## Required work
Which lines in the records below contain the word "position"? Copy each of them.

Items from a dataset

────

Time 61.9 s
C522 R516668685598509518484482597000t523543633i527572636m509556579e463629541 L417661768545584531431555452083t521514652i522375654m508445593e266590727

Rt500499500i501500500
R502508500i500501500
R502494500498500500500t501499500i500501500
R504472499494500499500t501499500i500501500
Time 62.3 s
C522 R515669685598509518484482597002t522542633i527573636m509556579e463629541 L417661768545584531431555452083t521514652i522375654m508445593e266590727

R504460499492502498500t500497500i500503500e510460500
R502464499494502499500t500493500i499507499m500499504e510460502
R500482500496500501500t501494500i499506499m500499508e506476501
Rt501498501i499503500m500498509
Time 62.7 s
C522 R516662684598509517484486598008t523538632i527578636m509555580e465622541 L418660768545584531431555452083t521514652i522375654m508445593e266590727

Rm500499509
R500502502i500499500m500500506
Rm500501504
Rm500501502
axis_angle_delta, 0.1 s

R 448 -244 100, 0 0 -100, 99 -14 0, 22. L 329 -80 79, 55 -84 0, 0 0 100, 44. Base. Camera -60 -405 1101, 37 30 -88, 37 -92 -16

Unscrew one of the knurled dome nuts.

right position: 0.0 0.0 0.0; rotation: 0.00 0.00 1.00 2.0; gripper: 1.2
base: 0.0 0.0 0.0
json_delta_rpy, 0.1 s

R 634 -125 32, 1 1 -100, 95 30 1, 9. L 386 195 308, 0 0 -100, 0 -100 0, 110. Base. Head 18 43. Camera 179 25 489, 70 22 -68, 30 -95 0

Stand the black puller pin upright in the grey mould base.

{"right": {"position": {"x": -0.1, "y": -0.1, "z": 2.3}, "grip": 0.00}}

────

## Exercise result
right position: 0.0 0.0 0.0; rotation: 0.00 0.00 1.00 2.0; gripper: 1.2
{"right": {"position": {"x": -0.1, "y": -0.1, "z": 2.3}, "grip": 0.00}}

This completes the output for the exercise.